We all puffed our Havannahs with the utmost silence, as if we were so many Sachems at a palaver, listening to the narration which issued from the misty tabernacle in which Humpy Harlow was enveloped. He unfolded a tale of wondrous length, which we never interrupted. No sound was heard save that of the voice of Harlow, narrating the story which had to him been confided by the unknown Humphries, or the gentle gliding of the jug, an occasional tingle of a glass, and the soft suspiration of the cigar. On moved the story in its length, breadth, and thickness, for Harlow gave it to us in its full dimensions. He abated it not a jot. The firmness which we displayed was unequalled since the battle of Waterloo. We sat with determined countenances, exhaling smoke and inhaling punch, while the voice still rolled onward. At last Harlow came to an end; and a Babel of conversation burst from lips in which it had been so long imprisoned. Harlow looked proud of his feat, and obtained the thanks of the company, grateful that he had come to a conclusion. How we finished the potteen—converted my bottle of rum into a bowl—(for here Jack Ginger prevailed)—how Jerry Gallagher, by superhuman exertions, succeeded in raising a couple of hundred of oysters for supper—how the company separated, each to get to his domicile as he could—how I found, in the morning, my personal liberty outraged by the hands of that unconstitutional band of gens-d’armes created for the direct purposes of tyranny, and held up to the indignation of all England by the weekly eloquence of the Despatch—how I was introduced to the attention of a magistrate, and recorded in the diurnal page of the newspaper—all this must be left to other historians to narrate.
CHAPTER V.
WHAT STORY IT WAS THAT HUMPY HARLOW TOLD
AT JACK GINGER’S.
At three o’clock on the day after the dinner, Antony Harrison and I found ourselves eating bread and cheese—part of the cheese—at Jack Ginger’s. We recapitulated the events of the preceding evening, and expressed ourselves highly gratified with the entertainment. Most of the good things we had said were revived, served up again, and laughed at once more. We were perfectly satisfied with the parts which we had respectively played, and talked ourselves into excessive good-humour. All on a sudden Jack Ginger’s countenance clouded. He was evidently puzzled; and sat for a moment in thoughtful silence. We asked him, with Oriental simplicity of sense, “Why art thou troubled?” and till a moment he answered—
“What was the story which Humpy Harlow told us about eleven o’clock last night, just as Bob Burke was teeming the last jug?”

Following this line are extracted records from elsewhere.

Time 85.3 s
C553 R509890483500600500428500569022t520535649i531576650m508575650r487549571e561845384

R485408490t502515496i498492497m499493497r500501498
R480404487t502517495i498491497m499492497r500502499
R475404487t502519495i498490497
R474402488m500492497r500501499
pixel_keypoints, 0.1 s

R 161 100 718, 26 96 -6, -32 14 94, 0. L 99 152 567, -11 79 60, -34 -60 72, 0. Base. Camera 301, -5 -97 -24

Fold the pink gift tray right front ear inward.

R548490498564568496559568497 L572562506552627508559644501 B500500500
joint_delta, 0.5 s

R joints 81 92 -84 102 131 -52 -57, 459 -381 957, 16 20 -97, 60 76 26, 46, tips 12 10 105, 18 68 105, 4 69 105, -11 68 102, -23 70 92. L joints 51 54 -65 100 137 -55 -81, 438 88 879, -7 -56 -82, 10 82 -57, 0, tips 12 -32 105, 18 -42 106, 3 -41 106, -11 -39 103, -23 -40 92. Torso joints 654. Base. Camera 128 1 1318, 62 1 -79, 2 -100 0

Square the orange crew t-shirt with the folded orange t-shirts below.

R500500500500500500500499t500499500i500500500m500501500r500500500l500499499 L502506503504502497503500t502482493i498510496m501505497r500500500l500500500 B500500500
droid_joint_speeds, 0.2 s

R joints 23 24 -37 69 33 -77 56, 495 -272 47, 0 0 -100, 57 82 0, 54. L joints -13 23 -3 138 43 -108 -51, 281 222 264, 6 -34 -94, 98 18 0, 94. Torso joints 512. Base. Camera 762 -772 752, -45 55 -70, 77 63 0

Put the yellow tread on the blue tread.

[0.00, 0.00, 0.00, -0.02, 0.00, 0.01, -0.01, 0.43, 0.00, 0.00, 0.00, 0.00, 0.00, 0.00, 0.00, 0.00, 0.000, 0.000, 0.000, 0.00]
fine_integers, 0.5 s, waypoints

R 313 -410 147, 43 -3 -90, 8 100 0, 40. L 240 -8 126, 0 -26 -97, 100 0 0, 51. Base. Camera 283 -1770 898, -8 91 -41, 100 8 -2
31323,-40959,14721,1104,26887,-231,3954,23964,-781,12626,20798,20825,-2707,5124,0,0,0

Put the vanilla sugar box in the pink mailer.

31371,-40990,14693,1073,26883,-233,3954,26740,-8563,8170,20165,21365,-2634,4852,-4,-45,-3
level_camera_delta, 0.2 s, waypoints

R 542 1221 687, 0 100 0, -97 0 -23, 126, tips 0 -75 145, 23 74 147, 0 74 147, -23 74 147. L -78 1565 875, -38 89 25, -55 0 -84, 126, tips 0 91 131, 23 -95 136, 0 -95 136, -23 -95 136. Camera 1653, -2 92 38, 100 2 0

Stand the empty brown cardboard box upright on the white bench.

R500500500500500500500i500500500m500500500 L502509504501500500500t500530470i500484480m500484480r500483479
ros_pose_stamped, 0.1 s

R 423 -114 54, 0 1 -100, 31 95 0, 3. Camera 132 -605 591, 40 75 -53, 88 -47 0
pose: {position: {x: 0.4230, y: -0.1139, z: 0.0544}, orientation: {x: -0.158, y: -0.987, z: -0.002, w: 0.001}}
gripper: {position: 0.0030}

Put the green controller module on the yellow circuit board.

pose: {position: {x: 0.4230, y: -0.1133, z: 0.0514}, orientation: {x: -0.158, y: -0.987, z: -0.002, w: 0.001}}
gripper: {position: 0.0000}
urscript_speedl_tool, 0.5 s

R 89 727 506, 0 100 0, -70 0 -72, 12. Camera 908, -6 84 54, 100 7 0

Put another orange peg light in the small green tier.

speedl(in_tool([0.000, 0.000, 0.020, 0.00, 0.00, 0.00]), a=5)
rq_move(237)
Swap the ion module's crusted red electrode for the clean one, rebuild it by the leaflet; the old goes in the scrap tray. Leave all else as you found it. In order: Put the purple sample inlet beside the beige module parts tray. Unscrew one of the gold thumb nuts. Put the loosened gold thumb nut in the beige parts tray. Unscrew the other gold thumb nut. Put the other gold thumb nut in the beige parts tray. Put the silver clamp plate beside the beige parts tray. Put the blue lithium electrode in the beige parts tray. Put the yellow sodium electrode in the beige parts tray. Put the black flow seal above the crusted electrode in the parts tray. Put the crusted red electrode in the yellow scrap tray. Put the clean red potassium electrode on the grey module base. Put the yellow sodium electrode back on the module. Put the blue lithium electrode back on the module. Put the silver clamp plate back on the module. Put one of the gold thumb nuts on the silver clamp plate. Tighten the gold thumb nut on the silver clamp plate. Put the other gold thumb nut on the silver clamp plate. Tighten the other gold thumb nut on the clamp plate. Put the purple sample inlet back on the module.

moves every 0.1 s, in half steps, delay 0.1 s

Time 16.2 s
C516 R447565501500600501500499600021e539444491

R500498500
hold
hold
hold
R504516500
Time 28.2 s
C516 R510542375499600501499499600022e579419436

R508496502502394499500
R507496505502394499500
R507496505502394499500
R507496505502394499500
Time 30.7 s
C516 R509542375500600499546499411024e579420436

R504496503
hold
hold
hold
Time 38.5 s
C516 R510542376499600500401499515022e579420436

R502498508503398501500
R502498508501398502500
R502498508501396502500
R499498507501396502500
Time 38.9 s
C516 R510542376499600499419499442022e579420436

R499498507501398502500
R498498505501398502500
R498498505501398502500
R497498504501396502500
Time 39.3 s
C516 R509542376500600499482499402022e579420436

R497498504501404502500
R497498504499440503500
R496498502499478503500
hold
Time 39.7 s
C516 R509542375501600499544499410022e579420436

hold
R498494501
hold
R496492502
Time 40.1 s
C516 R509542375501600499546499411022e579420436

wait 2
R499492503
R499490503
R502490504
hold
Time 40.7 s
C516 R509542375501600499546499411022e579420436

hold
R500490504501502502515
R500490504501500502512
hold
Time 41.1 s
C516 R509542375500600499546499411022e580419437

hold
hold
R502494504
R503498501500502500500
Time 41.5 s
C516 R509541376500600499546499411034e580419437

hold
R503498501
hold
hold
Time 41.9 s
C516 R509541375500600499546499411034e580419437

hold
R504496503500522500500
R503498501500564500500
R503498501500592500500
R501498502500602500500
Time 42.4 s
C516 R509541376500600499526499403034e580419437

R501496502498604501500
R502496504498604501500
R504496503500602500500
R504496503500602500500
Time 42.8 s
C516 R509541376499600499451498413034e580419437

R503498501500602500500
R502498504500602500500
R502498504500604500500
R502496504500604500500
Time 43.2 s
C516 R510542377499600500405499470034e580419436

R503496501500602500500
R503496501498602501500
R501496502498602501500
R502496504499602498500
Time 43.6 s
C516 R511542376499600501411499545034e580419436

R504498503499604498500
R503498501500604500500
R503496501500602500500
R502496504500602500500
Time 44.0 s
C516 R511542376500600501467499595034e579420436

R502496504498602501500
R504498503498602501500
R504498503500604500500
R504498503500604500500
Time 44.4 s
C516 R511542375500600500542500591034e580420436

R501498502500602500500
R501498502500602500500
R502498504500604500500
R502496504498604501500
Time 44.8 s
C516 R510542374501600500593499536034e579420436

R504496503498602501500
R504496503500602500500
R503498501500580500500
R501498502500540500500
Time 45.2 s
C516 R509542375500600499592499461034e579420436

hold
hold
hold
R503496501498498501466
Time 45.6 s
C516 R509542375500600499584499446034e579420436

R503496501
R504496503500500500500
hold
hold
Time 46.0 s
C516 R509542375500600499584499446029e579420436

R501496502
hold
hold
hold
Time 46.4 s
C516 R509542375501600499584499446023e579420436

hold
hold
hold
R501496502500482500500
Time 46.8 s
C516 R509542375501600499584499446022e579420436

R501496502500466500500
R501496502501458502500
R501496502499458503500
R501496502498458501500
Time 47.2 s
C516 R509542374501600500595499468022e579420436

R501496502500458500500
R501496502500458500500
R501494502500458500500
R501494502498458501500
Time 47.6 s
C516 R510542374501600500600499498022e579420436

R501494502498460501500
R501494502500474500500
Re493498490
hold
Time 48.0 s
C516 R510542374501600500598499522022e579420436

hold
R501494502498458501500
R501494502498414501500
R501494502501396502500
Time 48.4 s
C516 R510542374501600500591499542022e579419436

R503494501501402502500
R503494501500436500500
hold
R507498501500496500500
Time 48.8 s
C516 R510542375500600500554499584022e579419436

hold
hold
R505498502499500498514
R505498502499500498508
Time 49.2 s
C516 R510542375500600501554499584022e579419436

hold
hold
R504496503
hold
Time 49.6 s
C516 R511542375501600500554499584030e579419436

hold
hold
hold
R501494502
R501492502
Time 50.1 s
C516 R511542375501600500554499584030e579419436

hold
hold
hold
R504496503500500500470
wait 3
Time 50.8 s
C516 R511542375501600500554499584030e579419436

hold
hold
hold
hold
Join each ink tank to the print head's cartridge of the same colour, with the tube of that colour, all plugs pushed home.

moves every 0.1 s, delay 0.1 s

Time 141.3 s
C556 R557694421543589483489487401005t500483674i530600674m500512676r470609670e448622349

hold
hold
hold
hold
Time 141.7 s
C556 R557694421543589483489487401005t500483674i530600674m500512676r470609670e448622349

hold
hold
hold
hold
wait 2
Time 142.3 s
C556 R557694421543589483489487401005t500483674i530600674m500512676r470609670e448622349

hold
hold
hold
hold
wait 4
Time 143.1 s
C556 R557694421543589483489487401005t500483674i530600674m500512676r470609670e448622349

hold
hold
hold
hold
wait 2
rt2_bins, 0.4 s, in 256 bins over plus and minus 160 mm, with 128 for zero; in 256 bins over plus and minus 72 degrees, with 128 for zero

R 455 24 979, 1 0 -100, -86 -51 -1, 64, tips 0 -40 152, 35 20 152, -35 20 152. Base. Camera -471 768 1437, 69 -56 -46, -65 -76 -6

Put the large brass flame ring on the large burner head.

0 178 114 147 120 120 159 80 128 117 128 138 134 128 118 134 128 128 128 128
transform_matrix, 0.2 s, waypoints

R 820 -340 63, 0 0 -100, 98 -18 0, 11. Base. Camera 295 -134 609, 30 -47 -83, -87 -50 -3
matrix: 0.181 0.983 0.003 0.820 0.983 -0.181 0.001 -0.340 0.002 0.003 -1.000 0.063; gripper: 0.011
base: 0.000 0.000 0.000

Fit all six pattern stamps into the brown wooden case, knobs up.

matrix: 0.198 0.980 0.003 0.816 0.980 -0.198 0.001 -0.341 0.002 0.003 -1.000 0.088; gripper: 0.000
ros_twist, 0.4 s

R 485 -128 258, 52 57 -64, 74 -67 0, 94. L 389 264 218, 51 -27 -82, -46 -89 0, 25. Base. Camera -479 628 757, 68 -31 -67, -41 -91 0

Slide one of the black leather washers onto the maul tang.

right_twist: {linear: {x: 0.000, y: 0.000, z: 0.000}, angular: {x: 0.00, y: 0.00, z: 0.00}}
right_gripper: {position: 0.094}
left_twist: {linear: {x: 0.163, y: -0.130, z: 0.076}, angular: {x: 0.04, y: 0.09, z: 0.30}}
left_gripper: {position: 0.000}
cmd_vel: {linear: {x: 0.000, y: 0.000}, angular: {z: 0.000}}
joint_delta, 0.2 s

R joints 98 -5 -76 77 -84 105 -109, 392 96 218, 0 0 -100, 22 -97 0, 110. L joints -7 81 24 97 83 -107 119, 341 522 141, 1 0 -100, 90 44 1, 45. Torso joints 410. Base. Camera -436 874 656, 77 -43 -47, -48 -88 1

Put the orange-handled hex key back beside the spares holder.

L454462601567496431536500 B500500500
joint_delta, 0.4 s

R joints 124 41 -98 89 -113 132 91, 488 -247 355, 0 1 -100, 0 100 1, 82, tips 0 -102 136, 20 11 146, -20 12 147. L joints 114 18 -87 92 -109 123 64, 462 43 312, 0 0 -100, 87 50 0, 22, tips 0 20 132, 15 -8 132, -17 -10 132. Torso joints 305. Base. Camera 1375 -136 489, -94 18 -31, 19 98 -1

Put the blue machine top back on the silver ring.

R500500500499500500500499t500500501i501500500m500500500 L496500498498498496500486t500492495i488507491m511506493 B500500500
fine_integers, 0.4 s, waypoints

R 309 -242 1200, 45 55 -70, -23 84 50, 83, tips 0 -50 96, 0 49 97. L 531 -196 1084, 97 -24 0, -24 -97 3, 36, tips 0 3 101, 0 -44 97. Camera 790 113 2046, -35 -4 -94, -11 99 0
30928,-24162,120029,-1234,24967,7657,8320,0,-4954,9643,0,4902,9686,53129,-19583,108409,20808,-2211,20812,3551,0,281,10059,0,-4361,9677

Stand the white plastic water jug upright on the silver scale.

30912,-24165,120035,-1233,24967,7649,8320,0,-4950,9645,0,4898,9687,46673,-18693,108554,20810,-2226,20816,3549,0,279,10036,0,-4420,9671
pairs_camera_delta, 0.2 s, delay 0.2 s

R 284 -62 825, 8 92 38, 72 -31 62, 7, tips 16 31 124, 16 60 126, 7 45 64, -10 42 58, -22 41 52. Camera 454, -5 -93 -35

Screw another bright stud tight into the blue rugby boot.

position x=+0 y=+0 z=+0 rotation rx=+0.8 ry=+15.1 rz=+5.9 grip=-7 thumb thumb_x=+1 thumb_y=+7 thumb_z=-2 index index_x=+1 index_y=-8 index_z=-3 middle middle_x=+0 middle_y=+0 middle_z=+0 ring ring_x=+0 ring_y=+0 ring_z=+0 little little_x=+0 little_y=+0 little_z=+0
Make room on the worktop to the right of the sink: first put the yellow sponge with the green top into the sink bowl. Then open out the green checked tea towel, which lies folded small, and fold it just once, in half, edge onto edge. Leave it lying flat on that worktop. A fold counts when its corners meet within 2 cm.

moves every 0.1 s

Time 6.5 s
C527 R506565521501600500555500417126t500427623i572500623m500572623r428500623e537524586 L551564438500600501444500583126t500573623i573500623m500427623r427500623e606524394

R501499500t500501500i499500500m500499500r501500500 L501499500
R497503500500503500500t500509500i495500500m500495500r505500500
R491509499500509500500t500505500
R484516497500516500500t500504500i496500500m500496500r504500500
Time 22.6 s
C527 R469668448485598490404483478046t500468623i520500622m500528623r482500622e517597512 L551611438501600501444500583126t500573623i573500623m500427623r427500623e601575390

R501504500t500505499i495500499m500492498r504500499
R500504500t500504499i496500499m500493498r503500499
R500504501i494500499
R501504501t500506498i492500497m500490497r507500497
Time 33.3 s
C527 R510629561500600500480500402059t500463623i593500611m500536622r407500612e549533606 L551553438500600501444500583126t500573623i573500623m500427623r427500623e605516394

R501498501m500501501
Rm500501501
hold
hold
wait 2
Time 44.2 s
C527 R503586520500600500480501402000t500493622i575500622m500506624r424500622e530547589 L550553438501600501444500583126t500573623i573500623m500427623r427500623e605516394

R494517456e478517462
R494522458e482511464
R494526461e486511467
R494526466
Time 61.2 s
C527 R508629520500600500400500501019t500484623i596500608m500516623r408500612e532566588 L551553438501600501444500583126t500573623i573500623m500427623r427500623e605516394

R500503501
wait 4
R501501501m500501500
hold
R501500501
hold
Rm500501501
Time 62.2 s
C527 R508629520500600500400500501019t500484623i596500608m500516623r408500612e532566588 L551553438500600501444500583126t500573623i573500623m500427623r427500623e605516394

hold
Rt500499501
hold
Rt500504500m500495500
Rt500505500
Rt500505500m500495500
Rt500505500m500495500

“It began,” said I, “with ‘Humphries told me.’”
“It did,” said Antony Harrison, cutting a deep incision into the cheese.
“I know it did,” said Jack Ginger; “but what was it that Humphries had told him? I cannot recollect it if I was to be made Lord Chancellor.”
Antony Harrison and I mused in silence, and racked our brains, but to no purpose. On the tablet of our memories no trace had been engraved, and the tale of Humphries, as reported by Harlow, was as if it were not, so far as we were concerned.
While we were in this perplexity, Joe Macgillicuddy and Bob Burke entered the room.